En homenaje a sor Carmen Gómez Luján,
con mi agradecimiento y el de toda mi familia.
A los pies del Sueve, asomándose al mar desde su apacible y grandiosa atalaya, se alza Santiago de Gobiendes. Ya en el siglo X tenemos constancia de la existencia del Monasterio de Santiago de Gobiendes en el Libro de los Testamentos de la Catedral de Oviedo. Se trata de una iglesia humilde; sobria pero recia; sencilla y hermosa como la fe que abraza entre sus columnas de piedra. Santiago de Gobiendes mira hacia el Este –«ad orientem –, custodiada al Sur por los montes del Sueve; y, al Norte, por el Mar Cantábrico, bravío y varonil, que se devana por destruir los acantilados con una ofensiva incesante de olas que estrellan furiosas su ira de espumas blancas contra las rocas.
«Monasterium Sancti Iacobi Apostoli de Gaudentes». «Gaudentes» significa «gozosos». De ahí procede, muy probablemente, el topónimo «Gobiendes». Y, efectivamente, Gobiendes es un sitio para gozar: El mar y la sierra se funden en una silenciosa sinfonía de verdes, grises y azules. El caminante puede empaparse en sus callejas – entre casas y prados, hórreos y paneras – con la música callada del Creador; ajenarse al contemplar los montes imponentes, los bosques de mil verdes; el orvallo melancólico y persistente... Oír, sentir, gustar, oler, contemplar la lluvia en Gobiendes arroba los sentidos y eleva el alma hacia Dios.
A menudo, la borrina cubre de blanco las cumbres del Sueve como el velo de una novia que quisiera ocultar su belleza a los ojos indiscretos de los hombres. Entonces, la Sierra del Sueve, bárbara y hostil, prodigiosa y encantada, desaparece como por hechizo tras la niebla densa. Pero sigue ahí, está ahí. Todos sabemos que los bosques, las camperas, las majadas y los riscos siguen ahí; pero se esconden, como vírgenes pudorosas, a nuestra mirada indiscreta.

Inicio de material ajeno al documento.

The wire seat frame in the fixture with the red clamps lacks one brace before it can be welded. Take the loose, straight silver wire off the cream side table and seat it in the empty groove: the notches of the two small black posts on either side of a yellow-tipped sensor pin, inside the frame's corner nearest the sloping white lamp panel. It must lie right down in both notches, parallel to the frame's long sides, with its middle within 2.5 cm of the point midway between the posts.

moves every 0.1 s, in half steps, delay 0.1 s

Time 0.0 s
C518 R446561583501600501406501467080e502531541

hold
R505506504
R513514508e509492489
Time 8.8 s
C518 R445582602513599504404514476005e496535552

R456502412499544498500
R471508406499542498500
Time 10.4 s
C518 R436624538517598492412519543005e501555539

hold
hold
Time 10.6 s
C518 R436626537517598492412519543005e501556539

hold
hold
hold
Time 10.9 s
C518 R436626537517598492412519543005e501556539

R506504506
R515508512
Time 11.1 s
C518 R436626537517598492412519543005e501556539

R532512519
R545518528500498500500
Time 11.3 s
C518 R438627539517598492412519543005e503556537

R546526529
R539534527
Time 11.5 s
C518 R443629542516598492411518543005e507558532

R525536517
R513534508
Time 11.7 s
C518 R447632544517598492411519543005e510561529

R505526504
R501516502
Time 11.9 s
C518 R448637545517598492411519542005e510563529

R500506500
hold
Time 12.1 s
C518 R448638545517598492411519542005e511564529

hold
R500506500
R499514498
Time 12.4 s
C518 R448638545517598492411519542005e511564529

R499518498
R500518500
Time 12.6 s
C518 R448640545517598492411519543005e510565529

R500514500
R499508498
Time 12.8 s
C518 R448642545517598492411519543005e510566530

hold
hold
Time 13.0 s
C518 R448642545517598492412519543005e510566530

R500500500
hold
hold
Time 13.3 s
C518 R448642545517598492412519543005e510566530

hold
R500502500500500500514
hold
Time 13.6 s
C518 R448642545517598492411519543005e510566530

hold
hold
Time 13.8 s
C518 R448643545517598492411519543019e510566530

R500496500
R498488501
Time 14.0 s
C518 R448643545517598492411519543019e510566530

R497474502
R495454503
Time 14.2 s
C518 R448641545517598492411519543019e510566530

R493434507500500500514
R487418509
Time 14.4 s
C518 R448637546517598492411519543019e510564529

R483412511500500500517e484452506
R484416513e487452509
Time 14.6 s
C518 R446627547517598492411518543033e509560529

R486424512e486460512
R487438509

Algo parecido ocurre con Dios: muchas veces no vemos su grandeza y su belleza porque el pecado, los sinsabores y los sufrimientos de la vida nos lo ocultan como una borrina densa que nos impide contemplar la gozosa presencia del Creador. Entonces nos sumimos en el desconcierto y no sabemos qué camino tomar y nos quedamos ciegos y paralizados. Sabemos que Dios está ahí, pero no lo vemos: como el Sueve en un día de borrina. Sólo cuando traspasemos un día el velo de la muerte, podremos gozar plenamente de las majadas del Paraíso en la presencia del Amor infinito de Nuestro Señor.
Por eso son tan importantes personas como la hermana Carmen. Ellas son faros que nos orientan en la tupida niebla de la vida. Son luz del mundo. Y nos enseñan el camino que conduce a Dios en medio de tanto pecado y tanto sufrimiento. La hermana Carmen nos enseña con su vida, con su día a día, que el cariño y la ternura de Dios pueden caminar por nuestros caminos sin llamar la atención y entrar en nuestras casas con la sencillez y la humildad de una pobre pueblerina: tan aldeana como lo fue María, la madre de nuestro Señor.
El amor y la cercanía de Dios se encarnan en personas que, como sor Carmen, van repartiendo alegría, consuelo y fervor a su alrededor. Sor Carmen es amor sin fingimiento: humilde, servicial, alegre. Carmen, con esa sonrisa bondadosa y su mirada tímida, ha compartido una parte de su vida con nosotros en Gobiendes, socorriendo a los más necesitados, visitando a los enfermos, custodiando con mimo las piedras milenarias de nuestra Iglesia; constante en la oración y en el servicio; sin hacer ruido, sin alharacas, sin estridencias; gozando con los que gozan y llorando con los que lloran. Como el Pobre de Asís, ha escuchado la llamada del Señor: «Construye mi Iglesia». Y sor Carmen ha construido Iglesia –comunidad– en Gobiendes.
La hermana Carmen ya forma parte de la historia de salvación de nuestra Iglesia, de nuestra pequeña Iglesia de Gobiendes: esa Iglesia tan humilde, sencilla y hermosa como la fe de sus gentes; una Iglesia católica en su pequeñez y fuerte en su debilidad. Humilde y sencilla; hermosa y firme en la fe: así es también sor Carmen, la «monxa» de Gobiendes.
Ahora que Carmen se va de Gobiendes, ¿quién velará por las piedras milenarias de mi Iglesia? ¿Quién visitará a los enfermos y consolará a los afligidos de mi pueblo?
Dios te siga bendiciendo allí adonde vayas. Te echaremos de menos. Y gracias por todo, hermana Carmen.